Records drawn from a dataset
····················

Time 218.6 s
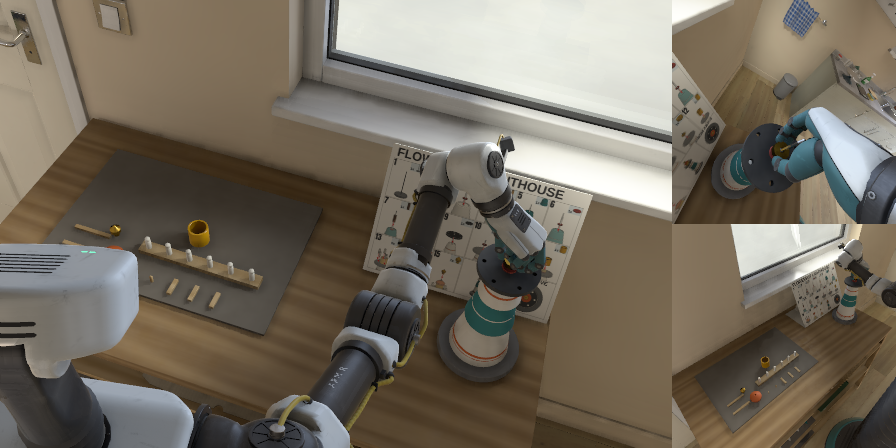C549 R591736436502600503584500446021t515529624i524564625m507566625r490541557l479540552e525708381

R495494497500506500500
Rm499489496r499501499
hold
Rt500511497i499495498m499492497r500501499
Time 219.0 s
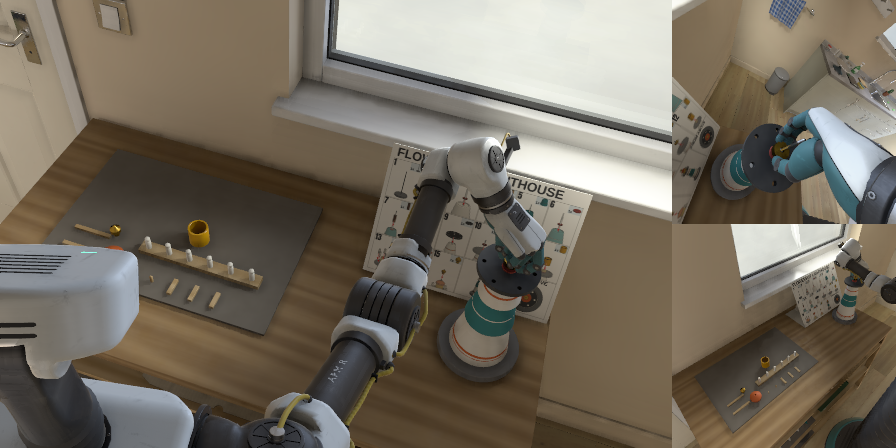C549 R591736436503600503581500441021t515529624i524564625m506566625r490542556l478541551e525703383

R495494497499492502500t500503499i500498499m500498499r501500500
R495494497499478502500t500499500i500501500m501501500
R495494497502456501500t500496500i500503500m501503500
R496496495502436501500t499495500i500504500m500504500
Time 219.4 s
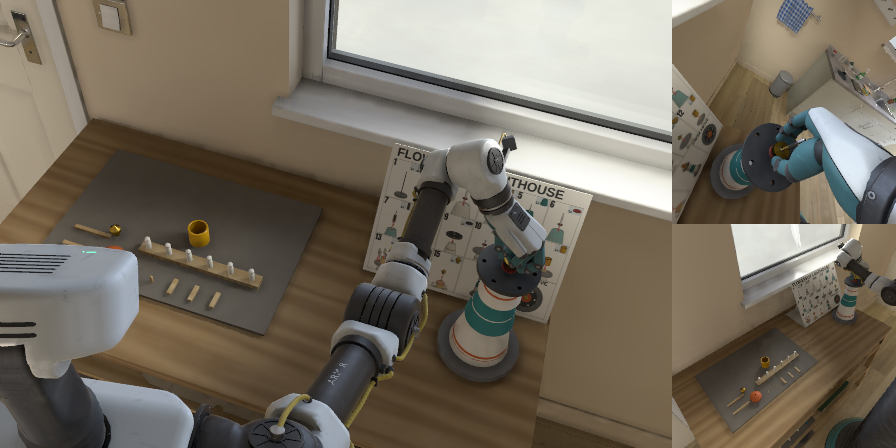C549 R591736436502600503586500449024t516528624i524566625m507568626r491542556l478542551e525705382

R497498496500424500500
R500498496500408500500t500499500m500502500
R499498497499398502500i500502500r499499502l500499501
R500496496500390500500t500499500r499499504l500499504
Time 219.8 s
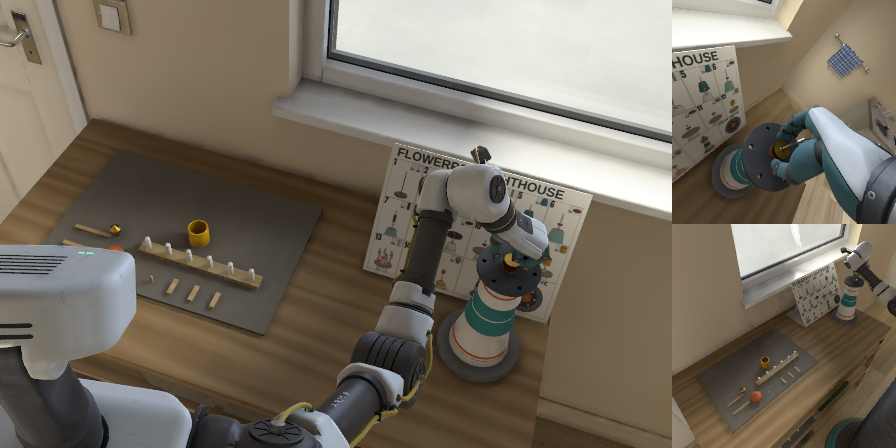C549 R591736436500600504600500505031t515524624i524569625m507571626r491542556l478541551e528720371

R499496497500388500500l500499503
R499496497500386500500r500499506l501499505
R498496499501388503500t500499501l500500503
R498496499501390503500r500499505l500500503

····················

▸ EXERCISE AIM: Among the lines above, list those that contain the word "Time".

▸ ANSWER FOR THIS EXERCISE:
Time 218.6 s
Time 219.0 s
Time 219.4 s
Time 219.8 s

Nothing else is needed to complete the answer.